ISO foundersLondon, 1946
International Organization for Standardization established in 1946 to issue international standards. The first of these was the very name of the organization, which sounds the same in all languages of the world: ISO.
From road safety and toys to sustainable medical packaging, ISO standards help make the world a safer place. But there is a question: why are all the standards not made available for free, although this knowledge is necessary and useful for the general progress of mankind?
Some IT representatives point out that this practice is not the most efficient for the industry. Tim Sweeney He speaksthat the value of standards lies in their adoption. Paid access to documents prevents the general adoption of standards, “making it impractical for millions of amateur programmers to access them and even understand what the standard is.”
According to Sweeney, the value of these standards to society is several orders of magnitude higher than the amount that ISO earns from selling electronic and paper copies. For example, take the ISO C++ standard. He suggests that a thousand copies of this document were sold for about $200. Overall, the organization could earn about $200,000, but the lack of an open standard is hindering the growth of a segment of the technology industry with a turnover of hundreds of billions of dollars, Tim said.

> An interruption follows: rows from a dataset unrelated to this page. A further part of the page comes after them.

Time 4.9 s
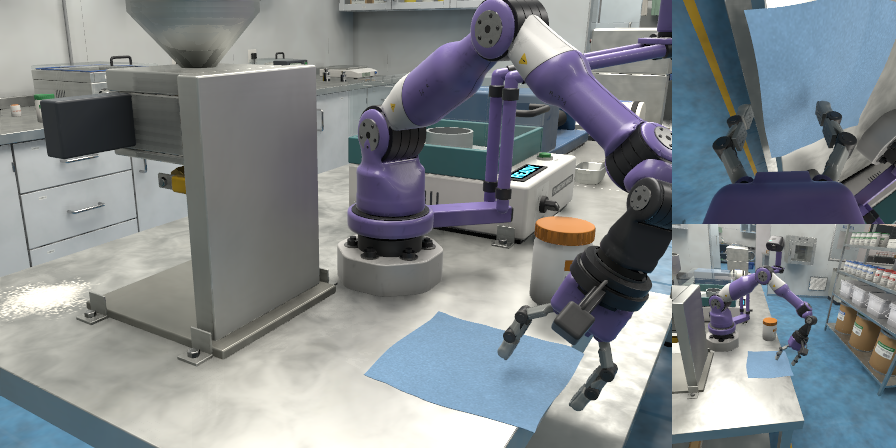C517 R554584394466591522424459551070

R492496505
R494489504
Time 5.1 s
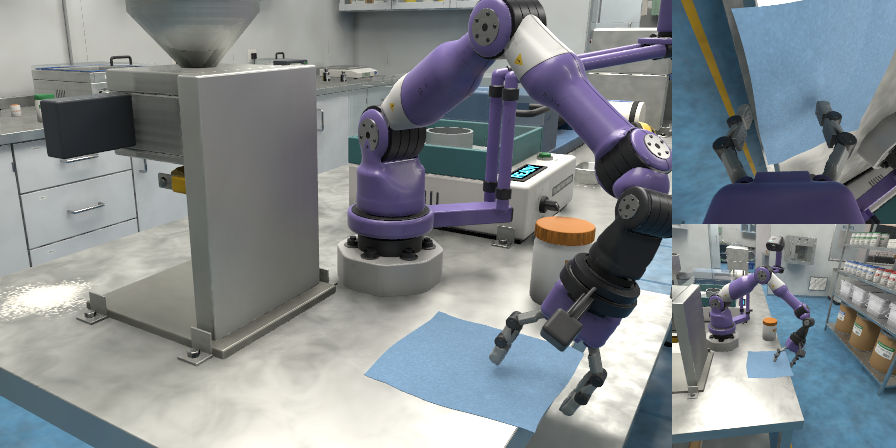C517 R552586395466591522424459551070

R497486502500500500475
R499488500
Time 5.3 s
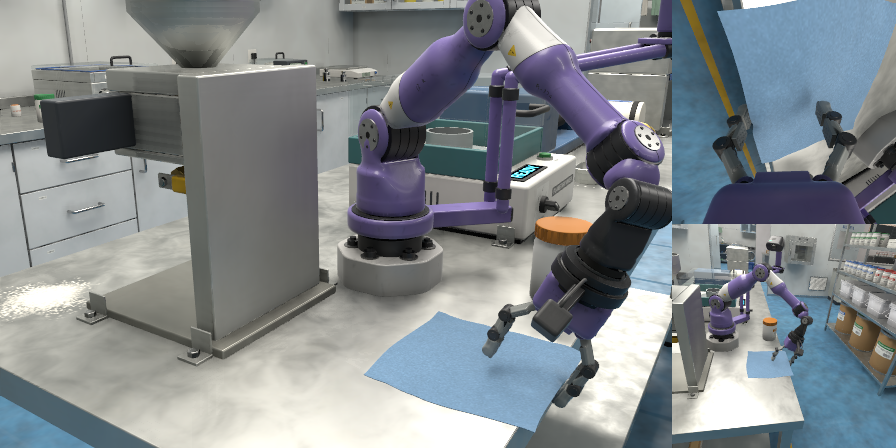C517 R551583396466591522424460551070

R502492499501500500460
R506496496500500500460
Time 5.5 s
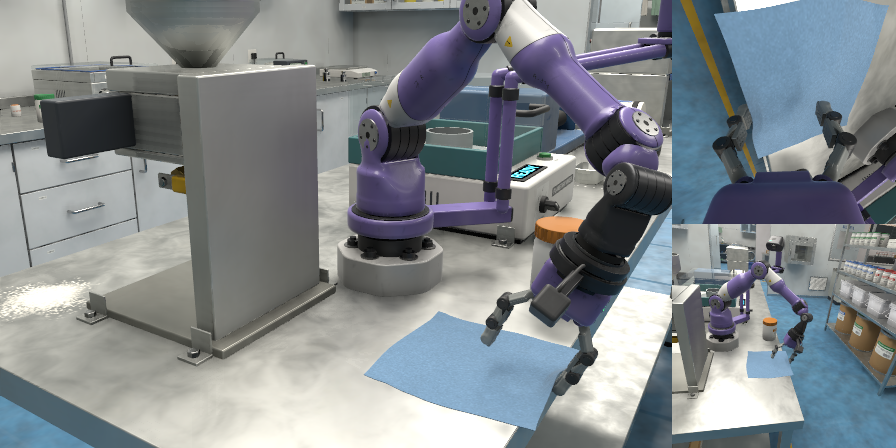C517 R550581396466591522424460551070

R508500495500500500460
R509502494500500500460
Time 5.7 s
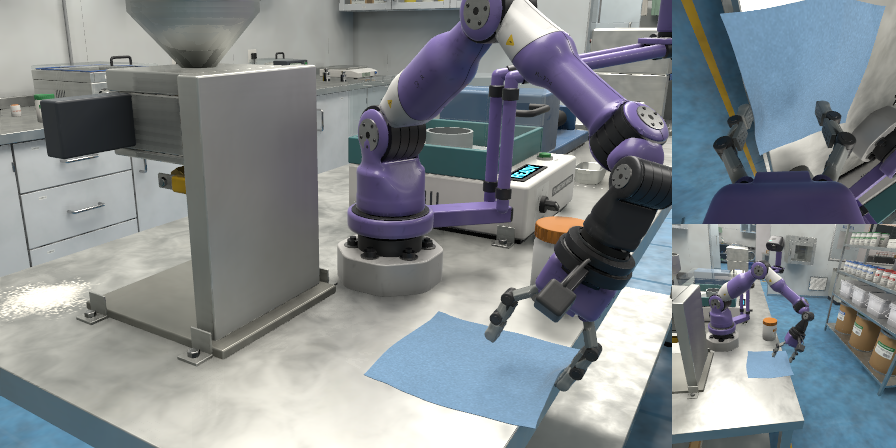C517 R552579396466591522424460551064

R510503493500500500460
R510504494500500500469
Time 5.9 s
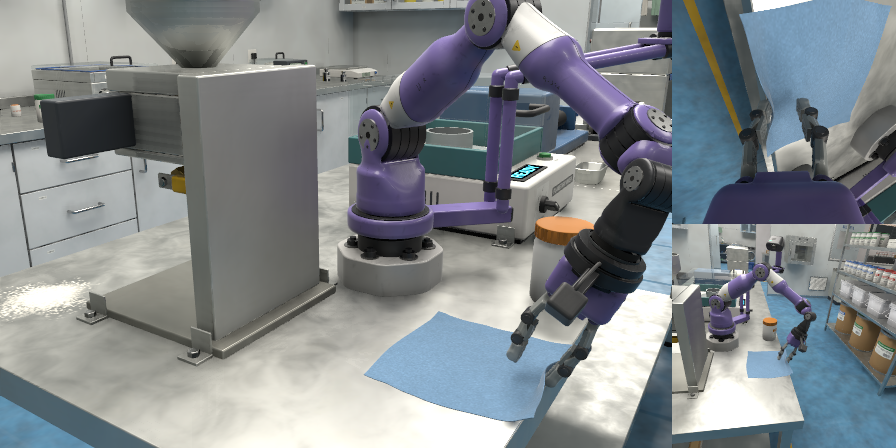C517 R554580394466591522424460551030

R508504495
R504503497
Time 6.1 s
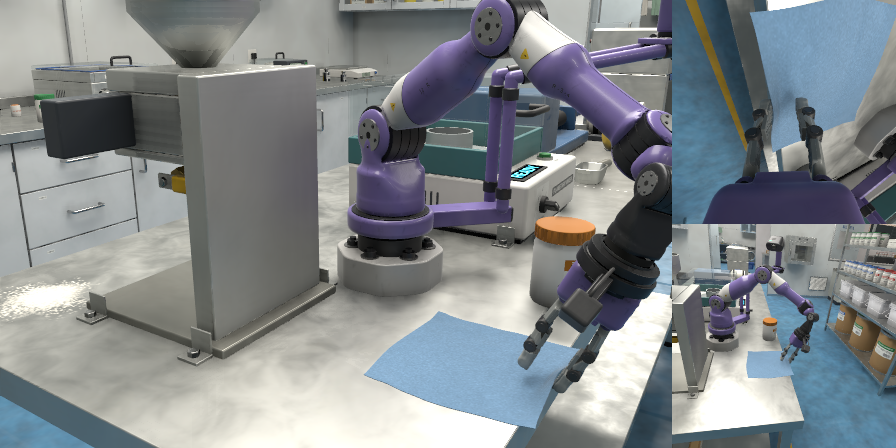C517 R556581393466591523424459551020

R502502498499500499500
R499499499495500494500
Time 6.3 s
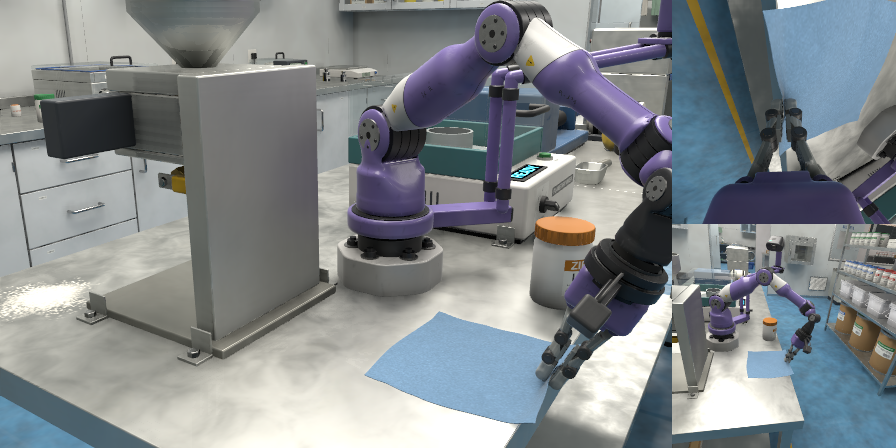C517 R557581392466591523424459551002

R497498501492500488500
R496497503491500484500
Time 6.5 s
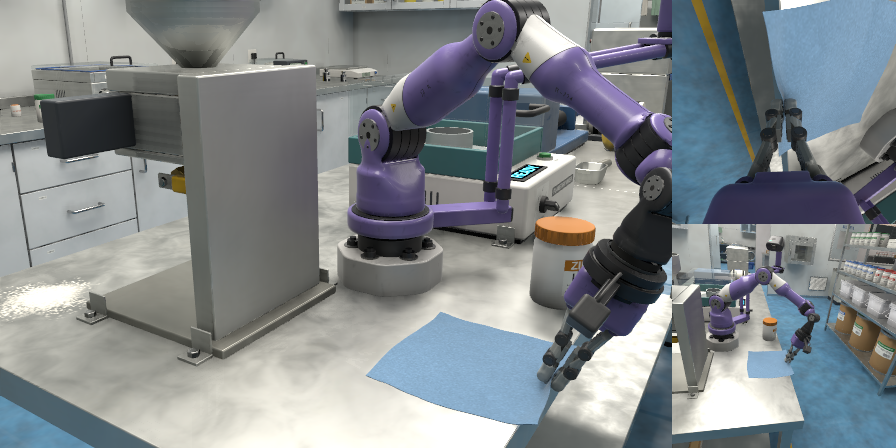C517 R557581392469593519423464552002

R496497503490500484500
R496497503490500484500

According to report for 2021, ISO and its national affiliates earned CHF 20.1 million from sales of publications and royalties, as well as CHF 21.4 million from membership fees. Two approximately identical income items.
Posted about two years ago
(petition) for all ISO standards to be published in the public domain.
The authors note that ISO’s open standards policy has tightened:
- New editions of standards that were previously available for free are no longer freely available (we are talking about the so-called Publicly Available Standards, PAS). At the same time, participants in open source projects are likely to use free (outdated) versions of the standard, which can cause compatibility problems.
- Technical Reports (TRs) have recently been prohibited from being published free of charge under any circumstances, as they are no longer considered standards. Despite the fact that specialists took part in the preparation of some PRs and standards, assuming their future public availability.
- ISO is pressuring other standards organizations with which it collaborates that have a public standards policy (such as ITU-T) to change their policies to remove collaborative documents from the public domain free of charge.
Thus, the adoption of new standards by a wide audience is difficult, and their quality may suffer. As you know, it is easier to find errors in an open source code than in a closed one. If we extend the analogy to standards, then open standards will also have fewer defects. The method really works, as evidenced by the success of the Open Source and Open Access movements (Open Data).
According to the authors of the document, the rejection of transparency reduces the credibility of the standards. They propose to introduce free access to all documents, and to compensate for the shortfall in income by membership fees of the organization’s members.
Anyone can sign the petition by editing document Google Docs. Among the signatories are dozens of well-known developers and experts, including experts from the standards development committees ISO / IEC, W3C, IETF, and so on.
Despite all the shortcomings of the paid model, ISO standards have a serious status, including in the field of information security. Recently, GlobalSign received two more certificates:
- ISO 27701:2019 – Privacy Management Standard (PIMS);
- ISO 27017:2015 is a cloud security standard.
Two new certificates are attached to the previously received ones. A year ago, GlobalSign was one of the first CAs in the world to receive ISO 27001 (Information Security Management) and ISO 22301 (Business Continuity Management) certification.
The situation with paid standards is somewhat similar to the situation with scientific publishing houses, which also restrict public access to scientific publications. At first glance, this seems wrong, but the system works. Science moves forward and scientific journals maintain credibility through careful selection of publications, which would be difficult without professional editorial staff (requiring funding).
A similar picture is in the case of ISO. Like scientific publications, international standards really make the world a better place. Open publishing is the standard, basic, and well-understood model by which the W3C, IETF, and other technology standards committees operate. Secrecy is of no use to anyone here.
On the other hand, the purchase of ISO documents can be seen as voluntary donations from industry representatives who want to support the organization.